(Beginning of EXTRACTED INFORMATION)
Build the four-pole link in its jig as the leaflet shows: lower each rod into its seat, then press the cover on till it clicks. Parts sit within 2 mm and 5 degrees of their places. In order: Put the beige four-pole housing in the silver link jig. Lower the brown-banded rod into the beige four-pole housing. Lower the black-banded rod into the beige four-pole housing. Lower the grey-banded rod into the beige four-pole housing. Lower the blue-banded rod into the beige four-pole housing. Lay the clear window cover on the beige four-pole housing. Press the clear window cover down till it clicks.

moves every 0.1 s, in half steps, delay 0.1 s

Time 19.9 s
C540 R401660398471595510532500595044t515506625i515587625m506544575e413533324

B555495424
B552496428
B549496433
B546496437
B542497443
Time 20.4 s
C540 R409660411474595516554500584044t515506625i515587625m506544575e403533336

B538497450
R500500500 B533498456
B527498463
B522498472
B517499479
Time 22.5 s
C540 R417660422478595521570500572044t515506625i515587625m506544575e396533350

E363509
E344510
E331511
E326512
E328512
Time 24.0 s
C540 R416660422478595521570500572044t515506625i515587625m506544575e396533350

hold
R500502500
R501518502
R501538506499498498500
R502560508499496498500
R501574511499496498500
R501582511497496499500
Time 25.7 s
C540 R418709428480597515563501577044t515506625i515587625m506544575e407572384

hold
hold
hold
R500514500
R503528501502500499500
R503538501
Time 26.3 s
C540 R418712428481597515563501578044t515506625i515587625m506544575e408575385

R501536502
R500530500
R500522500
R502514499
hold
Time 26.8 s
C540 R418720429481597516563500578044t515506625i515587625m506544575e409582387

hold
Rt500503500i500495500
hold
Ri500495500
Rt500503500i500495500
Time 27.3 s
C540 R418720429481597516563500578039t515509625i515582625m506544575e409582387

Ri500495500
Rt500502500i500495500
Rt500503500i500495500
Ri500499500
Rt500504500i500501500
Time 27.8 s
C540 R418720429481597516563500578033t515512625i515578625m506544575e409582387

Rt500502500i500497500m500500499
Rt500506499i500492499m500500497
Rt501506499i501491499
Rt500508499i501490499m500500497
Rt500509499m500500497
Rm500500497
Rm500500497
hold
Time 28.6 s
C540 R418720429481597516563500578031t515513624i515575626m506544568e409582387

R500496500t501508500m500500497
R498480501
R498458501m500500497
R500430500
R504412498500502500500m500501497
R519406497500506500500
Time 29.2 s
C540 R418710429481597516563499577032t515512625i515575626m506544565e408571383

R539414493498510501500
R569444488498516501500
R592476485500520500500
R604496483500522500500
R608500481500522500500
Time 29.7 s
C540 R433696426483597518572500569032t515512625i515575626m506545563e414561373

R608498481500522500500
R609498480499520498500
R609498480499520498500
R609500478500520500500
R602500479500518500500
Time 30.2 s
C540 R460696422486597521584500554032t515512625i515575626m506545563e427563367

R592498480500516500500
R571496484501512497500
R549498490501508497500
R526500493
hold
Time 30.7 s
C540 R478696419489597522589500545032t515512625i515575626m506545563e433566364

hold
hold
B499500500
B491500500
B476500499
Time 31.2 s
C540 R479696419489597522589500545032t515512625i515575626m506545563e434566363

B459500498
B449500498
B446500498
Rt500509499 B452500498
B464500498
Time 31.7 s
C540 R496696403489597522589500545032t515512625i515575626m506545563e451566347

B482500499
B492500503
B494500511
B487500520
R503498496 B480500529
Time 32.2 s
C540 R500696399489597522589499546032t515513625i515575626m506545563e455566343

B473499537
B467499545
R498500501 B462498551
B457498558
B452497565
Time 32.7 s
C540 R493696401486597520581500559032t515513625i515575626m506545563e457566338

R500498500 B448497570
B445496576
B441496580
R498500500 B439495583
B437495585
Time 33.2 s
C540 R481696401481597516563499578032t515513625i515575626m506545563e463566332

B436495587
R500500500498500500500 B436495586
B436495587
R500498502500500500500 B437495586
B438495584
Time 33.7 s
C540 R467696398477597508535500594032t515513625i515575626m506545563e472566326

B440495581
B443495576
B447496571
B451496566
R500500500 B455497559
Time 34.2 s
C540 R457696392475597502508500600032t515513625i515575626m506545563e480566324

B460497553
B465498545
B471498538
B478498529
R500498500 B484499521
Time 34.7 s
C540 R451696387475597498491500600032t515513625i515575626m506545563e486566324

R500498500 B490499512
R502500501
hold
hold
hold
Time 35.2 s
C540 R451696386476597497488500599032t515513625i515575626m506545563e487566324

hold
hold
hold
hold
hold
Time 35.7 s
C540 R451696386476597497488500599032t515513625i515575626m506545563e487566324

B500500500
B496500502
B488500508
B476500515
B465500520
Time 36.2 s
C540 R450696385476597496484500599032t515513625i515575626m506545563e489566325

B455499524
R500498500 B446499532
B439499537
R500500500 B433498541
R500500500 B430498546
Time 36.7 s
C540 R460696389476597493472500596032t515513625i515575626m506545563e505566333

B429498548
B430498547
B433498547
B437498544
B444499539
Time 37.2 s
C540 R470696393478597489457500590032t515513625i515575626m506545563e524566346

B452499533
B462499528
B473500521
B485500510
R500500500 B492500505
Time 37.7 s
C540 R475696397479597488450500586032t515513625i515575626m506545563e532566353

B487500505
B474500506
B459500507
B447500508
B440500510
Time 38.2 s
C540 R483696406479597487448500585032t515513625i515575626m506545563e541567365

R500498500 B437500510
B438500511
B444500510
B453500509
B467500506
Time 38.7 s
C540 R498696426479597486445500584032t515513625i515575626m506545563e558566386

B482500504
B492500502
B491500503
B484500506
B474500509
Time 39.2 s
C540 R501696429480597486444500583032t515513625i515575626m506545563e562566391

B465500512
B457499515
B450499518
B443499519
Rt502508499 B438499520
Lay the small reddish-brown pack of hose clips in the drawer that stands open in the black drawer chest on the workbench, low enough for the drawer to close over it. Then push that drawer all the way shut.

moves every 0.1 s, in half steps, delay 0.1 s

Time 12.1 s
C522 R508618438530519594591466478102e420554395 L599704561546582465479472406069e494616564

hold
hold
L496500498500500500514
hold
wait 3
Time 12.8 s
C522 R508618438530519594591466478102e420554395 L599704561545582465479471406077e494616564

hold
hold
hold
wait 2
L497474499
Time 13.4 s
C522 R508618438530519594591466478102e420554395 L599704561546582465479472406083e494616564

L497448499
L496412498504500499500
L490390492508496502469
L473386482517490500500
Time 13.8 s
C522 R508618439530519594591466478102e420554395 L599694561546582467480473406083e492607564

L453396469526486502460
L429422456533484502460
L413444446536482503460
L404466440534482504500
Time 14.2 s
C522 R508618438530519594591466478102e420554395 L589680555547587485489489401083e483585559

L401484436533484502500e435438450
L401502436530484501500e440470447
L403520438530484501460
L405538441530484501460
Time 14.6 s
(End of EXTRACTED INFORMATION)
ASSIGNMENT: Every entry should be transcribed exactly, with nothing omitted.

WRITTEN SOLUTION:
Build the four-pole link in its jig as the leaflet shows: lower each rod into its seat, then press the cover on till it clicks. Parts sit within 2 mm and 5 degrees of their places. In order: Put the beige four-pole housing in the silver link jig. Lower the brown-banded rod into the beige four-pole housing. Lower the black-banded rod into the beige four-pole housing. Lower the grey-banded rod into the beige four-pole housing. Lower the blue-banded rod into the beige four-pole housing. Lay the clear window cover on the beige four-pole housing. Press the clear window cover down till it clicks.

moves every 0.1 s, in half steps, delay 0.1 s

Time 19.9 s
C540 R401660398471595510532500595044t515506625i515587625m506544575e413533324

B555495424
B552496428
B549496433
B546496437
B542497443
Time 20.4 s
C540 R409660411474595516554500584044t515506625i515587625m506544575e403533336

B538497450
R500500500 B533498456
B527498463
B522498472
B517499479
Time 22.5 s
C540 R417660422478595521570500572044t515506625i515587625m506544575e396533350

E363509
E344510
E331511
E326512
E328512
Time 24.0 s
C540 R416660422478595521570500572044t515506625i515587625m506544575e396533350

hold
R500502500
R501518502
R501538506499498498500
R502560508499496498500
R501574511499496498500
R501582511497496499500
Time 25.7 s
C540 R418709428480597515563501577044t515506625i515587625m506544575e407572384

hold
hold
hold
R500514500
R503528501502500499500
R503538501
Time 26.3 s
C540 R418712428481597515563501578044t515506625i515587625m506544575e408575385

R501536502
R500530500
R500522500
R502514499
hold
Time 26.8 s
C540 R418720429481597516563500578044t515506625i515587625m506544575e409582387

hold
Rt500503500i500495500
hold
Ri500495500
Rt500503500i500495500
Time 27.3 s
C540 R418720429481597516563500578039t515509625i515582625m506544575e409582387

Ri500495500
Rt500502500i500495500
Rt500503500i500495500
Ri500499500
Rt500504500i500501500
Time 27.8 s
C540 R418720429481597516563500578033t515512625i515578625m506544575e409582387

Rt500502500i500497500m500500499
Rt500506499i500492499m500500497
Rt501506499i501491499
Rt500508499i501490499m500500497
Rt500509499m500500497
Rm500500497
Rm500500497
hold
Time 28.6 s
C540 R418720429481597516563500578031t515513624i515575626m506544568e409582387

R500496500t501508500m500500497
R498480501
R498458501m500500497
R500430500
R504412498500502500500m500501497
R519406497500506500500
Time 29.2 s
C540 R418710429481597516563499577032t515512625i515575626m506544565e408571383

R539414493498510501500
R569444488498516501500
R592476485500520500500
R604496483500522500500
R608500481500522500500
Time 29.7 s
C540 R433696426483597518572500569032t515512625i515575626m506545563e414561373

R608498481500522500500
R609498480499520498500
R609498480499520498500
R609500478500520500500
R602500479500518500500
Time 30.2 s
C540 R460696422486597521584500554032t515512625i515575626m506545563e427563367

R592498480500516500500
R571496484501512497500
R549498490501508497500
R526500493
hold
Time 30.7 s
C540 R478696419489597522589500545032t515512625i515575626m506545563e433566364

hold
hold
B499500500
B491500500
B476500499
Time 31.2 s
C540 R479696419489597522589500545032t515512625i515575626m506545563e434566363

B459500498
B449500498
B446500498
Rt500509499 B452500498
B464500498
Time 31.7 s
C540 R496696403489597522589500545032t515512625i515575626m506545563e451566347

B482500499
B492500503
B494500511
B487500520
R503498496 B480500529
Time 32.2 s
C540 R500696399489597522589499546032t515513625i515575626m506545563e455566343

B473499537
B467499545
R498500501 B462498551
B457498558
B452497565
Time 32.7 s
C540 R493696401486597520581500559032t515513625i515575626m506545563e457566338

R500498500 B448497570
B445496576
B441496580
R498500500 B439495583
B437495585
Time 33.2 s
C540 R481696401481597516563499578032t515513625i515575626m506545563e463566332

B436495587
R500500500498500500500 B436495586
B436495587
R500498502500500500500 B437495586
B438495584
Time 33.7 s
C540 R467696398477597508535500594032t515513625i515575626m506545563e472566326

B440495581
B443495576
B447496571
B451496566
R500500500 B455497559
Time 34.2 s
C540 R457696392475597502508500600032t515513625i515575626m506545563e480566324

B460497553
B465498545
B471498538
B478498529
R500498500 B484499521
Time 34.7 s
C540 R451696387475597498491500600032t515513625i515575626m506545563e486566324

R500498500 B490499512
R502500501
hold
hold
hold
Time 35.2 s
C540 R451696386476597497488500599032t515513625i515575626m506545563e487566324

hold
hold
hold
hold
hold
Time 35.7 s
C540 R451696386476597497488500599032t515513625i515575626m506545563e487566324

B500500500
B496500502
B488500508
B476500515
B465500520
Time 36.2 s
C540 R450696385476597496484500599032t515513625i515575626m506545563e489566325

B455499524
R500498500 B446499532
B439499537
R500500500 B433498541
R500500500 B430498546
Time 36.7 s
C540 R460696389476597493472500596032t515513625i515575626m506545563e505566333

B429498548
B430498547
B433498547
B437498544
B444499539
Time 37.2 s
C540 R470696393478597489457500590032t515513625i515575626m506545563e524566346

B452499533
B462499528
B473500521
B485500510
R500500500 B492500505
Time 37.7 s
C540 R475696397479597488450500586032t515513625i515575626m506545563e532566353

B487500505
B474500506
B459500507
B447500508
B440500510
Time 38.2 s
C540 R483696406479597487448500585032t515513625i515575626m506545563e541567365

R500498500 B437500510
B438500511
B444500510
B453500509
B467500506
Time 38.7 s
C540 R498696426479597486445500584032t515513625i515575626m506545563e558566386

B482500504
B492500502
B491500503
B484500506
B474500509
Time 39.2 s
C540 R501696429480597486444500583032t515513625i515575626m506545563e562566391

B465500512
B457499515
B450499518
B443499519
Rt502508499 B438499520
Lay the small reddish-brown pack of hose clips in the drawer that stands open in the black drawer chest on the workbench, low enough for the drawer to close over it. Then push that drawer all the way shut.

moves every 0.1 s, in half steps, delay 0.1 s

Time 12.1 s
C522 R508618438530519594591466478102e420554395 L599704561546582465479472406069e494616564

hold
hold
L496500498500500500514
hold
wait 3
Time 12.8 s
C522 R508618438530519594591466478102e420554395 L599704561545582465479471406077e494616564

hold
hold
hold
wait 2
L497474499
Time 13.4 s
C522 R508618438530519594591466478102e420554395 L599704561546582465479472406083e494616564

L497448499
L496412498504500499500
L490390492508496502469
L473386482517490500500
Time 13.8 s
C522 R508618439530519594591466478102e420554395 L599694561546582467480473406083e492607564

L453396469526486502460
L429422456533484502460
L413444446536482503460
L404466440534482504500
Time 14.2 s
C522 R508618438530519594591466478102e420554395 L589680555547587485489489401083e483585559

L401484436533484502500e435438450
L401502436530484501500e440470447
L403520438530484501460
L405538441530484501460
Time 14.6 s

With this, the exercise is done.